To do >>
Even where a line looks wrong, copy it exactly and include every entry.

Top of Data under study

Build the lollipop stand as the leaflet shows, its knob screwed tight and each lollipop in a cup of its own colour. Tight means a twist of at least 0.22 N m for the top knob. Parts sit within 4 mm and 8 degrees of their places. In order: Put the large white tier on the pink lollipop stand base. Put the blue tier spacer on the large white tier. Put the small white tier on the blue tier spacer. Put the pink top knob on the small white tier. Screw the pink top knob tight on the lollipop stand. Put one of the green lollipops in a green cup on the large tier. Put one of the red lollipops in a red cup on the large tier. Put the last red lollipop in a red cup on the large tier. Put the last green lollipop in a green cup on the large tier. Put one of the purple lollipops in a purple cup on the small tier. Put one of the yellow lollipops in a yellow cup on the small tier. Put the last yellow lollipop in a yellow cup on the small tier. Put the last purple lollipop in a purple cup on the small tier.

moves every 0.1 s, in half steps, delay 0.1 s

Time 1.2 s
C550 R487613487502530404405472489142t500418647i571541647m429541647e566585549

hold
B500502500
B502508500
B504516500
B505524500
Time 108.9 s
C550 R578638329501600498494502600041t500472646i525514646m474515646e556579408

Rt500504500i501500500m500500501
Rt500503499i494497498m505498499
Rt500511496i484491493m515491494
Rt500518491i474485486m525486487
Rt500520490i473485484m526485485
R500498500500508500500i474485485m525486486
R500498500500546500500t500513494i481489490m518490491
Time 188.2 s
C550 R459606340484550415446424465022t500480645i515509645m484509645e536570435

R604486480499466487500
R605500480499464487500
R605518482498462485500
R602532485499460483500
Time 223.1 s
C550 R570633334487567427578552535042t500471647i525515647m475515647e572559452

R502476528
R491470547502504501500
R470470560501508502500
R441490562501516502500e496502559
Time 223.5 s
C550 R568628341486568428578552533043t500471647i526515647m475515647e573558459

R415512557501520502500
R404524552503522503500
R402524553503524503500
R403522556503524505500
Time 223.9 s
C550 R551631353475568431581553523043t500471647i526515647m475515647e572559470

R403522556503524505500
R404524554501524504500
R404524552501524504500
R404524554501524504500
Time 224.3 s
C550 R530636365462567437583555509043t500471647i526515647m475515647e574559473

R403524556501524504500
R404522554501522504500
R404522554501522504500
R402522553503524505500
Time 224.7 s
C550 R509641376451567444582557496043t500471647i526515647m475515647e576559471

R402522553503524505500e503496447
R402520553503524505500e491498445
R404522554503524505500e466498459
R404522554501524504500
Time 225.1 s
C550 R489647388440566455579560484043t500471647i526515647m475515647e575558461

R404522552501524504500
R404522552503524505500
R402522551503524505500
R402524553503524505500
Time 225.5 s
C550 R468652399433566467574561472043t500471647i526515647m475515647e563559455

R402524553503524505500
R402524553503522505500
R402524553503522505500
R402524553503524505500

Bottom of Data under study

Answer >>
Build the lollipop stand as the leaflet shows, its knob screwed tight and each lollipop in a cup of its own colour. Tight means a twist of at least 0.22 N m for the top knob. Parts sit within 4 mm and 8 degrees of their places. In order: Put the large white tier on the pink lollipop stand base. Put the blue tier spacer on the large white tier. Put the small white tier on the blue tier spacer. Put the pink top knob on the small white tier. Screw the pink top knob tight on the lollipop stand. Put one of the green lollipops in a green cup on the large tier. Put one of the red lollipops in a red cup on the large tier. Put the last red lollipop in a red cup on the large tier. Put the last green lollipop in a green cup on the large tier. Put one of the purple lollipops in a purple cup on the small tier. Put one of the yellow lollipops in a yellow cup on the small tier. Put the last yellow lollipop in a yellow cup on the small tier. Put the last purple lollipop in a purple cup on the small tier.

moves every 0.1 s, in half steps, delay 0.1 s

Time 1.2 s
C550 R487613487502530404405472489142t500418647i571541647m429541647e566585549

hold
B500502500
B502508500
B504516500
B505524500
Time 108.9 s
C550 R578638329501600498494502600041t500472646i525514646m474515646e556579408

Rt500504500i501500500m500500501
Rt500503499i494497498m505498499
Rt500511496i484491493m515491494
Rt500518491i474485486m525486487
Rt500520490i473485484m526485485
R500498500500508500500i474485485m525486486
R500498500500546500500t500513494i481489490m518490491
Time 188.2 s
C550 R459606340484550415446424465022t500480645i515509645m484509645e536570435

R604486480499466487500
R605500480499464487500
R605518482498462485500
R602532485499460483500
Time 223.1 s
C550 R570633334487567427578552535042t500471647i525515647m475515647e572559452

R502476528
R491470547502504501500
R470470560501508502500
R441490562501516502500e496502559
Time 223.5 s
C550 R568628341486568428578552533043t500471647i526515647m475515647e573558459

R415512557501520502500
R404524552503522503500
R402524553503524503500
R403522556503524505500
Time 223.9 s
C550 R551631353475568431581553523043t500471647i526515647m475515647e572559470

R403522556503524505500
R404524554501524504500
R404524552501524504500
R404524554501524504500
Time 224.3 s
C550 R530636365462567437583555509043t500471647i526515647m475515647e574559473

R403524556501524504500
R404522554501522504500
R404522554501522504500
R402522553503524505500
Time 224.7 s
C550 R509641376451567444582557496043t500471647i526515647m475515647e576559471

R402522553503524505500e503496447
R402520553503524505500e491498445
R404522554503524505500e466498459
R404522554501524504500
Time 225.1 s
C550 R489647388440566455579560484043t500471647i526515647m475515647e575558461

R404522552501524504500
R404522552503524505500
R402522551503524505500
R402524553503524505500
Time 225.5 s
C550 R468652399433566467574561472043t500471647i526515647m475515647e563559455

R402524553503524505500
R402524553503522505500
R402524553503522505500
R402524553503524505500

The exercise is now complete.